Ma il calcio, nella sua scientificità, nella sua specificità, ha, come matrice, le nazioni dell’Impero Austro-Ungarico.

Il kick and rush creò una necessità: la fluidità. Un passaggio lungo ha meno probabilità di riuscita, rispetto ad un passaggio corto. Dunque, la palla deve muoversi, cioè fluire, ma, per farlo, si deve abbassare il rischio di errore nei passaggi. La circolazione del pallone diventa materia di studio, di approfondimento. Questa necessità fu la conseguenza dell’incremento del pubblico negli stadi, causato dall’interesse che l’attrazione per la novità suscitò sulle masse. Hugo Meisl e il suo Wunderteam furono la prima, almeno in Europa, compagine a estremizzare questa risposta. Il possesso del pallone, sviluppato attraverso una fitta rete di passaggi, e lo scambio di posizioni dei giocatori, che cambiavano modulo e ruoli, garantivano la circolazione della palla. Sintomi antesignani del calcio totale, del quale, successivamente, un certo Ernst Happel, allenatore austriaco, ne fu il fautore. Anche se, durante gli anni ‘30, non era ancora stato approfondito il concetto di spazio. Concetto che, in Europa, da Happel in poi acquisì sempre più scientificità.

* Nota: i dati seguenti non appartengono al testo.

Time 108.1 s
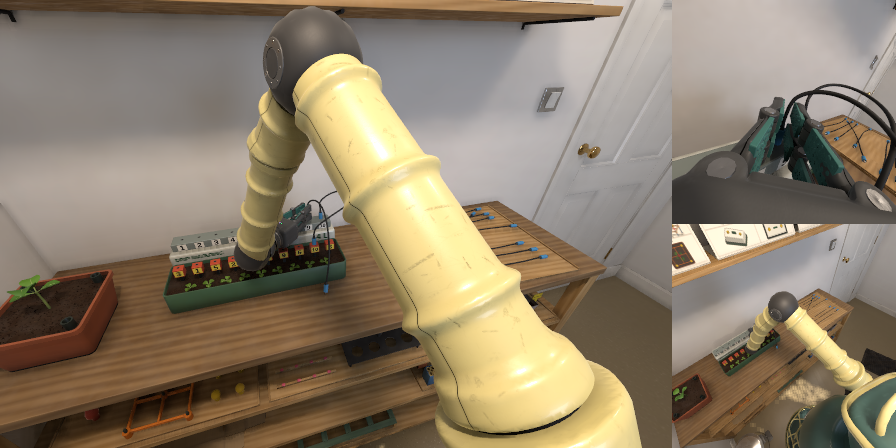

Matthias Sindelar fu il primo falso nueve della storia del calcio e fu la stella del Wunderteam. Realizzatore, dribblatore e ottimo passatore. Negli anni ‘50 del ‘900, cioè nel secondo dopoguerra, nacque e illuminò l’intero mondo calcistico l’Aranycsapat, la Grande Ungheria. Nandor Hidegkuti fu un altro falso nueve che nel 3-2-3-2 dell’allenatore, Gusztav Sebes, favoriva la convergenza delle ali. Si abbassava sulla linea dei centrocampisti, liberando lo spazio per gli inserimenti e creando la manovra. A quei tempi, le difese marcavano soltanto a uomo e questo movimento le disorientava. Da qui si ha un primo spostamento dell’oggetto conoscitivo. Si ha un accenno rudimentale della comprensione dello spazio: come e dove ricevere la palla per facilitare l’efficacia sotto porta. Nasce il regista (es. Puskas e Hidegkuti), cioè quella figura concentrata esclusivamente a creare, a intessere l’azione. Oggigiorno sostituito dallo “impostatore”, cioè quella figura che ripete esteticamente schemi imposti dal tecnico e imparati attraverso esercizi mnemonici fatti sul campo.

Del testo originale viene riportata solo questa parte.